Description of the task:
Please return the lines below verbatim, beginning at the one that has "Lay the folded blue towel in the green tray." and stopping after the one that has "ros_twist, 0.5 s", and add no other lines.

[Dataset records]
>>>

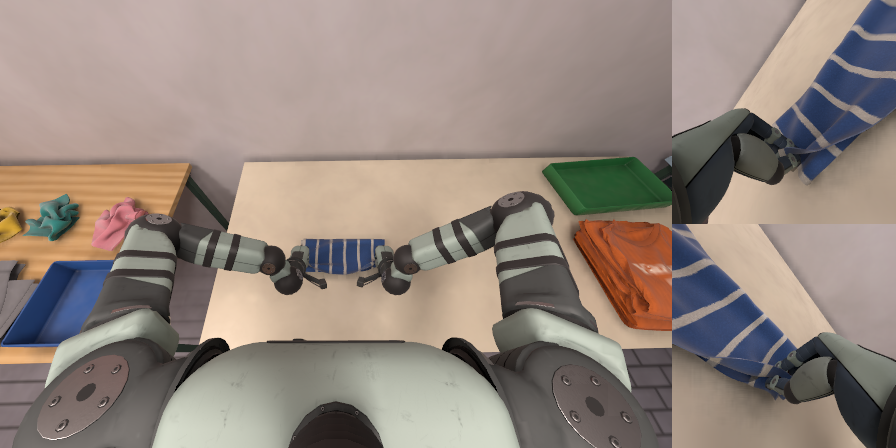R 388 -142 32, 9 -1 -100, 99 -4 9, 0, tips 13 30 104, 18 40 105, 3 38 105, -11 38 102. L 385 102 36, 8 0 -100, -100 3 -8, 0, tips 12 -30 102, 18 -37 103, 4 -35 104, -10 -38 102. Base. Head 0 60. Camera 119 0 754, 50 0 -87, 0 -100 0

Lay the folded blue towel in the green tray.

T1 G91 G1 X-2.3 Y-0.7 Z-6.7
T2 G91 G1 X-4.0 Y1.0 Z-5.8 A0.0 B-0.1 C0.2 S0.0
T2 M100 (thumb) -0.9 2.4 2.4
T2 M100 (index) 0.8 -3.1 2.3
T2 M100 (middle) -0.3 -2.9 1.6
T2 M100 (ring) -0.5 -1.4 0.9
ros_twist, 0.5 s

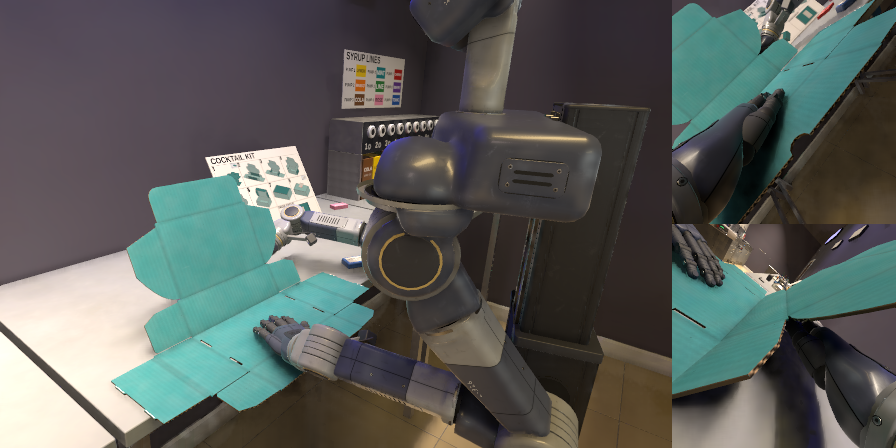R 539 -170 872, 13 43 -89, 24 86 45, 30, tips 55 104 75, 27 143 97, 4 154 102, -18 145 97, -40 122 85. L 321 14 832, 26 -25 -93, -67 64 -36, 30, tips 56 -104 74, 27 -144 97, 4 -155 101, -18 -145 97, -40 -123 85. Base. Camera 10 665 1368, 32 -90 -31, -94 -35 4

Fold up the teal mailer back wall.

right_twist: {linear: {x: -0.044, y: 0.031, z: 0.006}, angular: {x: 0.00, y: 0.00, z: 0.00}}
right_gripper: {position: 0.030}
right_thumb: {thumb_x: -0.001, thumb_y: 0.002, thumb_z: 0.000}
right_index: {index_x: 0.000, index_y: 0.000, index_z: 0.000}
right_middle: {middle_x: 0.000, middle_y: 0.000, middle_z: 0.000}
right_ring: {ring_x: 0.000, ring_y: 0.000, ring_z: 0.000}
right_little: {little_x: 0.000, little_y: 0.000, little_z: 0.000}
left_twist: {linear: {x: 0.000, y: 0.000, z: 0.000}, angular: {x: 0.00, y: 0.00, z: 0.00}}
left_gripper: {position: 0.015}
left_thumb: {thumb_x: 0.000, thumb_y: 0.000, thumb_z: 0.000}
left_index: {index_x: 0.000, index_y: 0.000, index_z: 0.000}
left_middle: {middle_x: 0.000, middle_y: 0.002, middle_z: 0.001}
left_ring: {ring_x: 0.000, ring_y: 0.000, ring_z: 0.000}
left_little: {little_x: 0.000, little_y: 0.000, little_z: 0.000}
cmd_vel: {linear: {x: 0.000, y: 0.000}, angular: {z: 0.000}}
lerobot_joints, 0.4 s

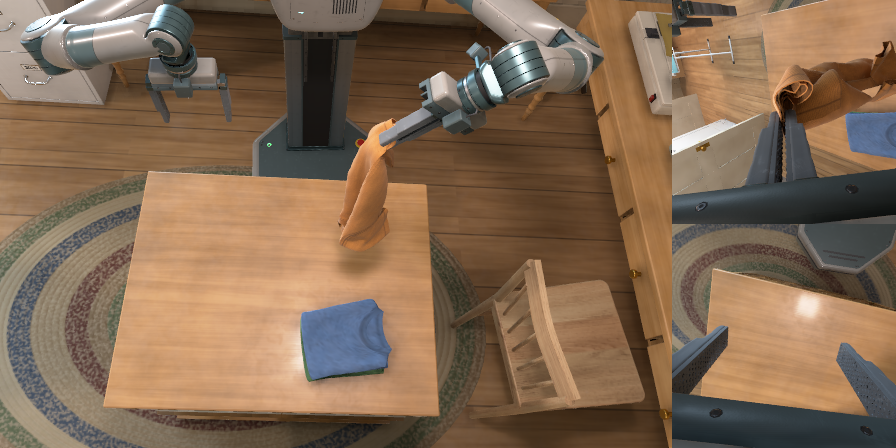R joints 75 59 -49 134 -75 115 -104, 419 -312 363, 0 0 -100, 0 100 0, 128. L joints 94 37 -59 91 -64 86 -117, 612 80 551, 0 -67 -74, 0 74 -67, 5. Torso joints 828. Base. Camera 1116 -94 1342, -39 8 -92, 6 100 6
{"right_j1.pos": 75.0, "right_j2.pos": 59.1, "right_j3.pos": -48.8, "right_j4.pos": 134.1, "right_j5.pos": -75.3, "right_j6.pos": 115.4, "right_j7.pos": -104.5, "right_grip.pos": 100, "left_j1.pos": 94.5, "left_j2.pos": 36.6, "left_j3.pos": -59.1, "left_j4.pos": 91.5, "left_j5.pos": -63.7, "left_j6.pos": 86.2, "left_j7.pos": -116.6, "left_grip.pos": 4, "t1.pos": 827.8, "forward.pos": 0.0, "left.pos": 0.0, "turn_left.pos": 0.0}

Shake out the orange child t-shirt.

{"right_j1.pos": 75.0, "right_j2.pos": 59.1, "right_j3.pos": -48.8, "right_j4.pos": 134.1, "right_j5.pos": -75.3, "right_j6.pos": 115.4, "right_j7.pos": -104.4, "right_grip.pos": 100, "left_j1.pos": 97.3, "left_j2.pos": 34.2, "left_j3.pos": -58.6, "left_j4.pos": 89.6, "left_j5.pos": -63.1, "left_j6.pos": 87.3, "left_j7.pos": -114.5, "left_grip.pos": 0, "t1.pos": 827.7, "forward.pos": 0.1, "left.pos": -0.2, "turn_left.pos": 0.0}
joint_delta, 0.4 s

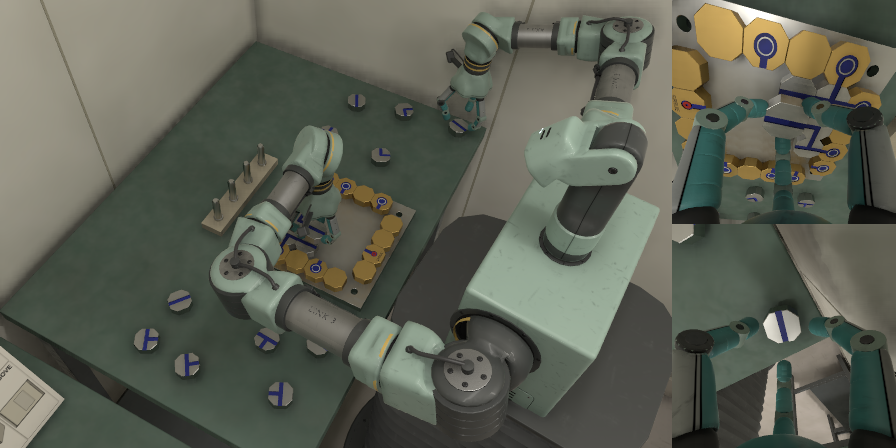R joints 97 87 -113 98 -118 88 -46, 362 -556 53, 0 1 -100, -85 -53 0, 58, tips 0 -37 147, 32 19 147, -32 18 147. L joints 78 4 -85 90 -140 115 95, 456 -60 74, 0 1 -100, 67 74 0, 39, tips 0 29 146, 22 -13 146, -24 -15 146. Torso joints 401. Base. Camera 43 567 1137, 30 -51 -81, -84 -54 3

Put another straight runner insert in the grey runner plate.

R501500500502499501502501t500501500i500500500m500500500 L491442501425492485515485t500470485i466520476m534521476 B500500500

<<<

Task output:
Lay the folded blue towel in the green tray.

T1 G91 G1 X-2.3 Y-0.7 Z-6.7
T2 G91 G1 X-4.0 Y1.0 Z-5.8 A0.0 B-0.1 C0.2 S0.0
T2 M100 (thumb) -0.9 2.4 2.4
T2 M100 (index) 0.8 -3.1 2.3
T2 M100 (middle) -0.3 -2.9 1.6
T2 M100 (ring) -0.5 -1.4 0.9
ros_twist, 0.5 s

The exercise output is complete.